Corbin '92, has an interesting article in the October number of the OUTING, in which the Mile Walk as an event in intercollegiate games is protested against, and as a substitute the writer suggests the three mile run. It may be of interest to note the line of argument used.
The objections to the mile walk are numerous and strong. In the first place it is very ungraceful, and worse, it often partakes equally of the ridiculous and the disgusting. In the walker's effort to take long strides without rising from the ground, he is forced to very exaggerated and unnatural motions of all parts of his body. But these asthetic draw-backs are of least impotance.
A greater objection, is the impossibility of procuring a judge competent in all cases to judge fairly.

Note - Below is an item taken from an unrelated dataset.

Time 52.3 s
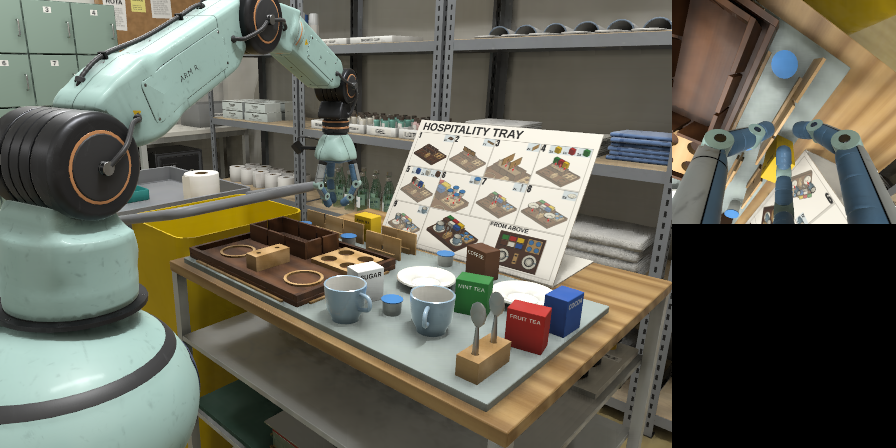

He has too many men and styles to watch. One judge, on first seeing a man walk may disqualify him for a gait that another judge has come to consider as fair. R. S. Hale is an example of this, he being taken off the track in the intercollegiate games, yet allowed to walk in the Yale-Harvard games.
The effect of this upon the athlete is very discouraging. He dares not over exert himself, and is in a continuous state of nervousness, which materially lessens the physical exertion, of which he would otherwise be capable, and it is well-known that courage and self-control are of the first importance to the success of the contestant.
In the walk the purpose of physical culture is practically defeated. Although most trainers maintain that the exercise is not the on whole injurious, it surely fails of adequate physical good. The grating motions of the hip produces an effect on the alimentary canal which surely cannot aid the digestion, when the ordinary peristaltic motion is surely insufficient. More than any other athletic exertion, the walk produces vomiting, so it is not conducive to more bodily soundness. What is more, walking does not develop the body for its best efficiency. Other events exercise the muscles employed in the normal and rational activities, such as leaping ditches, hurdling fences and running at full speed. So the walk is proved ugly, "because it is unnatural and perversive of the proper functions of the body.
But in abolishing the mile walk another event ought to be substituted. The three mile run has been proposed by the Inter-collegate Athletic Association. The event added to the regular list would enable cross country runners, now ipso facts unfitted for track events, to compete in them, and by giving track athletes greater endurance, would enable them to lower present records.